PolicyBrief
H.R. 3421
119th CongressMay 15th 2025
Gunnison Outdoor Resources Protection Act of 2025
IN COMMITTEE

This bill establishes numerous protected areas, including Special Management Areas, Wildlife Conservation Areas, Protection Areas, and Wilderness additions, across Gunnison County, Colorado, while setting specific restrictions on vehicle use and resource development.

Jeff Hurd
R

Jeff Hurd

Representative

CO-3

LEGISLATION

Gunnison Land Bill Locks Down 200,000+ Acres, Severely Restricts Motorized Access, and Bans Gaming on New Tribal Trust Land

The Gunnison Outdoor Resources Protection Act of 2025 is a massive public lands bill that redraws the map across Gunnison County, Colorado. It officially designates hundreds of thousands of acres of federal land into new protected categories—Special Management Areas (SMAs), Wildlife Conservation Areas (WCAs), Protection Areas, Recreation Management Areas (RMAs), and significant additions to existing Wilderness Areas. The core purpose of these new designations is conservation, protecting natural resources, scientific study, and enhancing recreation, all while imposing tight new rules on how people can access and use these lands.

The New Rules of the Road: Less Room for Wheels

If you use an ATV, dirt bike, or even a mountain bike on federal land, this bill is going to change your weekend plans. Across nearly all the newly designated SMAs, WCAs, Protection Areas, and the new Scientific Research Area, the bill severely restricts motorized vehicles (OHVs) and bicycles to only roads and trails that were already designated for that use on the day the law is signed (Sec. 3, 4, 5, 7). Think of it like this: if a trail wasn't officially on the map for your wheels yesterday, it’s off-limits today. The only exceptions are for official administrative business or emergencies.

This is a huge deal for OHV enthusiasts and even mountain bikers who rely on expanding trail networks, as it essentially freezes access in these vast new protected zones. While the bill does allow the Secretary to potentially designate a few specific, pre-identified “potential trails” for future use, the default setting for hundreds of thousands of acres is now ‘no expansion.’ Furthermore, the bill mandates seasonal closures for OHVs and bicycles in several areas, including McIntosh Mountain and Signal Peak SMAs, specifically to protect wildlife (Sec. 11).

Where Conservation Trumps Extraction

This legislation also takes a definitive stance on resource extraction in certain areas. It explicitly withdraws federal land in Delta County, Colorado, in the North Fork Valley watershed, from being leased for future oil and gas operations (Sec. 9). For energy companies and landowners, this means a permanent halt to future drilling or exploration on those specific tracts. However, it does contain a carve-out allowing for the utilization of methane gas from active or abandoned coal mines, which is a nod to addressing safety and environmental issues related to existing mining activities.

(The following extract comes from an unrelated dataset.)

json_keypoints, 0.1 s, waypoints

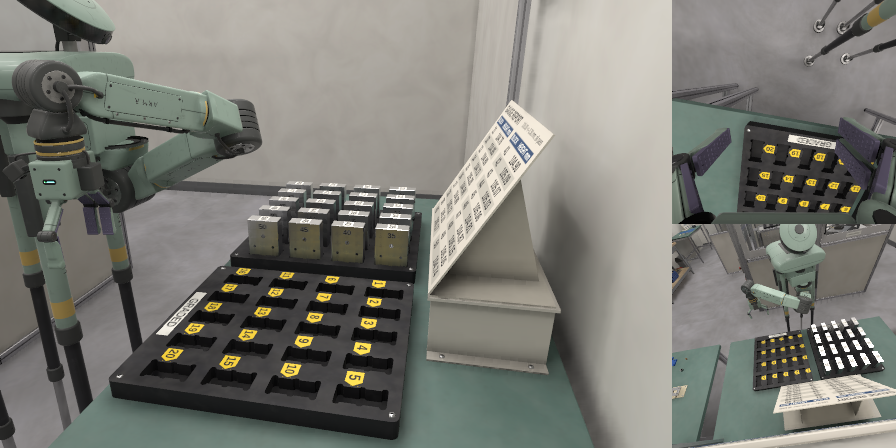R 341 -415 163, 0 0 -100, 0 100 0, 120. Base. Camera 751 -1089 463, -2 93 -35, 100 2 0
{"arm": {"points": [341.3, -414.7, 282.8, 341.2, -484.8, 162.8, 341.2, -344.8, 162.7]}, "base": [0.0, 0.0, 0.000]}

For the average taxpayer, this withdrawal means those specific public lands are now prioritized for conservation over resource revenue. It also means that existing mining and mineral claims are generally prohibited in all the new covered areas and Wilderness additions, unless they had valid rights established before the law was enacted (Sec. 11).

Tribal Land and the Gaming Catch

Section 10 addresses the Ute Mountain Ute Tribe by requiring the Secretary of the Interior to take 19,080 acres of land the Tribe already owns into federal trust status, if the Tribe requests it. This is a significant step, as trust land is officially part of the Tribe’s reservation and provides a stable land base. However, there is a major, specific restriction attached: the land transferred into this trust cannot be used for any kind of gambling or gaming activity under federal law (Sec. 10). For the Tribe, this is a clear trade-off—gaining reservation status for the land, but losing the economic development option of a casino or similar enterprise on that particular parcel.

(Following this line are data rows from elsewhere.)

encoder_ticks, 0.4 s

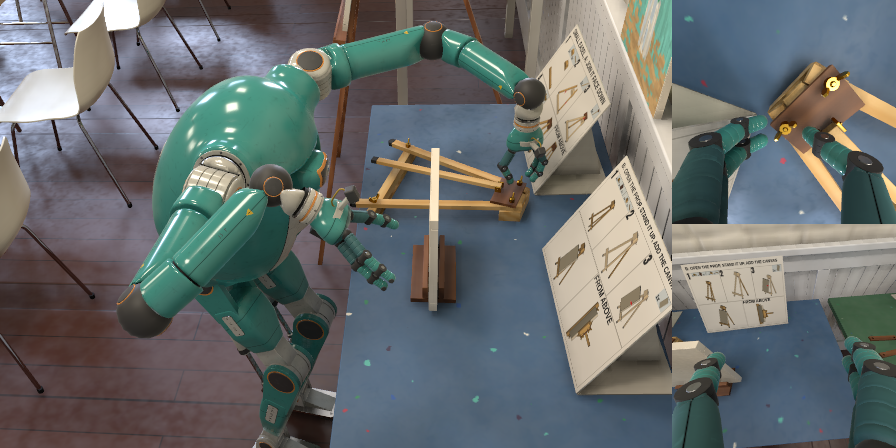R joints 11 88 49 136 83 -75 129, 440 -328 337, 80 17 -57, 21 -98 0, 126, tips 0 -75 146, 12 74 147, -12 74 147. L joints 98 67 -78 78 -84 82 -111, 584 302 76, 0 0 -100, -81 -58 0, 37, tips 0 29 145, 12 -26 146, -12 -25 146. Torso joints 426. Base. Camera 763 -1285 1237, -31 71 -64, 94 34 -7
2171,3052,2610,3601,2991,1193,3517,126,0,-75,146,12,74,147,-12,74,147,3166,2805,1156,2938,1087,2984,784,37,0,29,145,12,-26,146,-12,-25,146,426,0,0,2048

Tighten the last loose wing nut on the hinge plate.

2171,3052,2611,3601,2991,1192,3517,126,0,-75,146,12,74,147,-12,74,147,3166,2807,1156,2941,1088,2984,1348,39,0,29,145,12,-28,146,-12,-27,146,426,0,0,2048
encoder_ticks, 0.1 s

The Fine Print on Management

For those who live near the wildland-urban interface, the bill requires the Secretary to carry out vegetation management projects, including using prescribed fire, to reduce wildfire risk. A key provision here is that while the Secretary can sell small trees or biomass from these projects to offset costs, they cannot carry out any project just to harvest commercial timber (Sec. 11). Any such sale must be collaboratively developed and focused on restoring ecological health, not maximizing profit.

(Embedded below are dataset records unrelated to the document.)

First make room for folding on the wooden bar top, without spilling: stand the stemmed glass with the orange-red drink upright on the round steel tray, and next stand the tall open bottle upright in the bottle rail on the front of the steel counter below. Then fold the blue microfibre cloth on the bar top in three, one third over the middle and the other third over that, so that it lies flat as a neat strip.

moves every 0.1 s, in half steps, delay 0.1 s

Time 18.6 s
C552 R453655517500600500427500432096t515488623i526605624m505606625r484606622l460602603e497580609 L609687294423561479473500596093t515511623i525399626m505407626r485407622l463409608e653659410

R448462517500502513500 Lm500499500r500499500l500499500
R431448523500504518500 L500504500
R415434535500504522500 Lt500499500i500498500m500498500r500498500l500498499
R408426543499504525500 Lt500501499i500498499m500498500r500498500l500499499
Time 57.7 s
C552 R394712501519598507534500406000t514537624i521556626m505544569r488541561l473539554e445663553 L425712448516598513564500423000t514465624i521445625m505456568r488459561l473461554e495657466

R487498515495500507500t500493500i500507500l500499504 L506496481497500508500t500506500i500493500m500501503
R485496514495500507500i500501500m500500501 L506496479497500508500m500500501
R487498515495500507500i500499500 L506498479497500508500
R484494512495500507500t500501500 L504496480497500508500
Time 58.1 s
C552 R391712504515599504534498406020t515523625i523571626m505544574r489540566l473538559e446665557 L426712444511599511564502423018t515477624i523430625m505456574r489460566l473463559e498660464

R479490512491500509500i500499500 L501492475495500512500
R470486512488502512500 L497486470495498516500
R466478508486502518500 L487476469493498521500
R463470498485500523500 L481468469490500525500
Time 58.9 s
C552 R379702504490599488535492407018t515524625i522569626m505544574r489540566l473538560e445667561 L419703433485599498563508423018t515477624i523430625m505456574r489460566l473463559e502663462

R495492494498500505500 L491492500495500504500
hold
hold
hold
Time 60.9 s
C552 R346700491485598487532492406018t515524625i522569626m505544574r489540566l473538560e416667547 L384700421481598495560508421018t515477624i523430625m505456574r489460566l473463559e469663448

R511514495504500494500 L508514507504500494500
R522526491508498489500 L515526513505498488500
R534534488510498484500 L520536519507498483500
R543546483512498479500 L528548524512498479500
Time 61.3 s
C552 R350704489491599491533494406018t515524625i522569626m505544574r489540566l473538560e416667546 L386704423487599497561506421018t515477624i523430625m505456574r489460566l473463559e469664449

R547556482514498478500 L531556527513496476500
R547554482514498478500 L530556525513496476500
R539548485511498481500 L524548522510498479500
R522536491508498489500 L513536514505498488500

Finally, the bill explicitly states that no official buffer zone is created around any of the new protected areas (Sec. 11). This means that activities happening just outside the boundary—say, a noisy construction project or a new housing development—cannot be legally challenged just because they might be visible or audible inside a Wilderness Area or Special Management Area. For residents and local governments adjacent to these zones, this maintains flexibility for development right up to the boundary line.